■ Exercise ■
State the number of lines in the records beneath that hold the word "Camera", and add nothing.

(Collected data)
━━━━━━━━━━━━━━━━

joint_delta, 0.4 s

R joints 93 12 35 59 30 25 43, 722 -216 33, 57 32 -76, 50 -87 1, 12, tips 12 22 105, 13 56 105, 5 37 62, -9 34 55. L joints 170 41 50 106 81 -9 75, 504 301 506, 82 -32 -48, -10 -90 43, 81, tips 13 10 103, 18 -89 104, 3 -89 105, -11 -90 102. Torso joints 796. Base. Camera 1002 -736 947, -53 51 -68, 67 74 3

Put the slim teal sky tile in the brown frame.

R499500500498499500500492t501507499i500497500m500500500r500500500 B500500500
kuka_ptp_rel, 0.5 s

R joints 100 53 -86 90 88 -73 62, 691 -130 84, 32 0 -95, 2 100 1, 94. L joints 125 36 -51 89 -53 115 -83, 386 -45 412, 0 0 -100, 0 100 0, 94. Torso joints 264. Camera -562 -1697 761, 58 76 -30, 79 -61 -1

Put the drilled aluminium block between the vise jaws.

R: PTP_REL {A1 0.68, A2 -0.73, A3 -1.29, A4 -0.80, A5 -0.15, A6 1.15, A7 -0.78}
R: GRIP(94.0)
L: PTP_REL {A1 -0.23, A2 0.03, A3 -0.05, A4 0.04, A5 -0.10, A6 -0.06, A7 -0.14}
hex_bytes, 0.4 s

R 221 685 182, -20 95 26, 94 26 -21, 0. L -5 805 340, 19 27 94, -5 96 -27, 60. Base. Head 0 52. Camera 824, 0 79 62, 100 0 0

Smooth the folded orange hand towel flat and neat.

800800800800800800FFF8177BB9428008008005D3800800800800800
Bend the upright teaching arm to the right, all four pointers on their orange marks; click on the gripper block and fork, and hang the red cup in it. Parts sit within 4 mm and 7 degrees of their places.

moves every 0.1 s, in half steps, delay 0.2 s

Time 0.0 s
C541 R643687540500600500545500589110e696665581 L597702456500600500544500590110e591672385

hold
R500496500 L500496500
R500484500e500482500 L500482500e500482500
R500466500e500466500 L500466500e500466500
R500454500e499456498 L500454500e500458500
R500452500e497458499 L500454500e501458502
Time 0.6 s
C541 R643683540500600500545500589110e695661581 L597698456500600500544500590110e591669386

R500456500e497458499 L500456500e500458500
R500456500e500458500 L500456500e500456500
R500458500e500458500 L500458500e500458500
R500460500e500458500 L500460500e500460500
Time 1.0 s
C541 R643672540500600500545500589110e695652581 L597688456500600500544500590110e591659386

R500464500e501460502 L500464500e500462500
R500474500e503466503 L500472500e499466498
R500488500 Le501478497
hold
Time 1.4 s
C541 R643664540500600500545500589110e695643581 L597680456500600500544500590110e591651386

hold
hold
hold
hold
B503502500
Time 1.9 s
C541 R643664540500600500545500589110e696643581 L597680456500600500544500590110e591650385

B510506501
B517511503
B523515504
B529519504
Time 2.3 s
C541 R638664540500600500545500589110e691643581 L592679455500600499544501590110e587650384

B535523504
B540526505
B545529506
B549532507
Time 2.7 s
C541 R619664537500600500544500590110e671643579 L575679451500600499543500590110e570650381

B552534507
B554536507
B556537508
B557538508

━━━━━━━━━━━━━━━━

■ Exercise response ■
3